Winter Fitness and Fun Combined
From December through February the fresh powdered snowshoe trails throughout the Adirondack Hub offer the ideal winter playground for those looking to get up close with nature. Book your ideal accommodations, and enjoy a cozy B&B, inn, or motel to start your snowshoe journey. No experience required!
When your day of adventure is complete, warm up by the fire in your lodge, or in one of our fine restaurants right here in town.
With protected wilderness all around, the area has an abundance of great snowshoe trails. From short, level, and flat, to challenging peaks with incredible winter wonderland views, there are plenty of trails to meet that longing for gorgeous winter scenery and that crisp, pine-scented air.
The Hoffman Notch Wilderness area is a great place to start. A popular trek for families and beginners is the Big Pond Trail, which is a manageable 3-mile Adirondack snowshoe hike lasting about two hours.
East of the lake, visitors can take an enchanting moonlight snowshoe trek in the 46,283 acres of Pharaoh Lake Wilderness, experiencing a serene perspective of the forest unlike any other. Crane Pond is an enjoyable choice too.

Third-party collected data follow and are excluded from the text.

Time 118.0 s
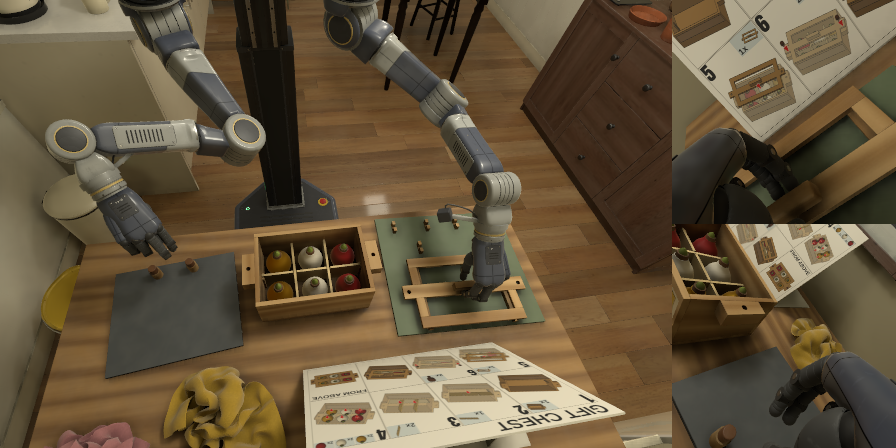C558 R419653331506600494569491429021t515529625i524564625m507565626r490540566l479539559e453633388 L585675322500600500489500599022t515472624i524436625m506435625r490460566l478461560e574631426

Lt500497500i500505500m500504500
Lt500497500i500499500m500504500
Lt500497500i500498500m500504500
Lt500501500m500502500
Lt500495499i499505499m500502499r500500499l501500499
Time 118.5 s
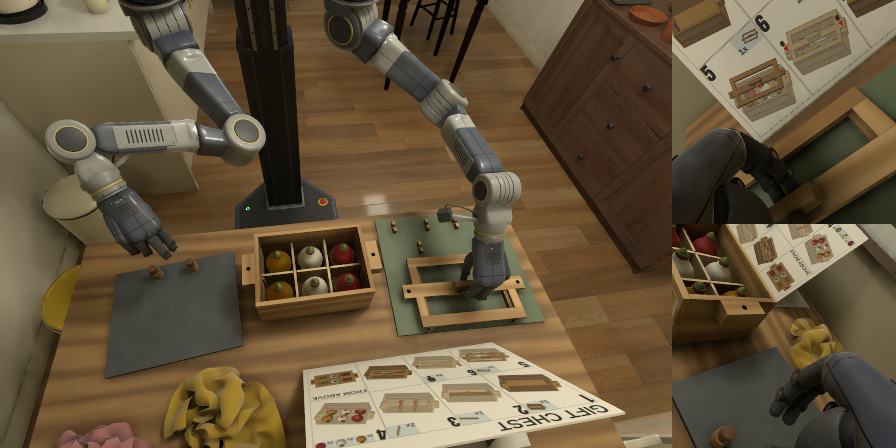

An Adirondack snowshoe vacation:
- Requires minimal equipment
- Is a fairly easy winter sport to learn
- Excellent for families, couples, non-skiers, and outdoor enthusiasts of all kinds
- Snowshoe getaways can be as easy or challenging as you desire
Read about a fine excursion with Choosing the Right Cave. Secure the services of a local guide or outfitter who can steer you toward the best winter trails for your ability and has equipment to buy or rent.
Cloudsplitter Outfitters in Newcomb has snowshoe rentals and guided treks. The Adirondack Interpretive Center is open Friday - Sunday, 10 a.m. through 4 p.m. with snowshoes included in admission. The Natural Stone Bridge and Caves opens in the winter, with snowshoes, trekking poles, and map to help explore their own system of trails.
Leave No Trace and Love Your ADK
The magic of the Adirondacks is the result of previous generations taking a long view and protecting the mountains, lakes, and rivers within the Blue Line. That tradition continues today as we support and encourage everyone to practice Leave No Trace ethics, which help protect the lands and waters of the Adirondacks.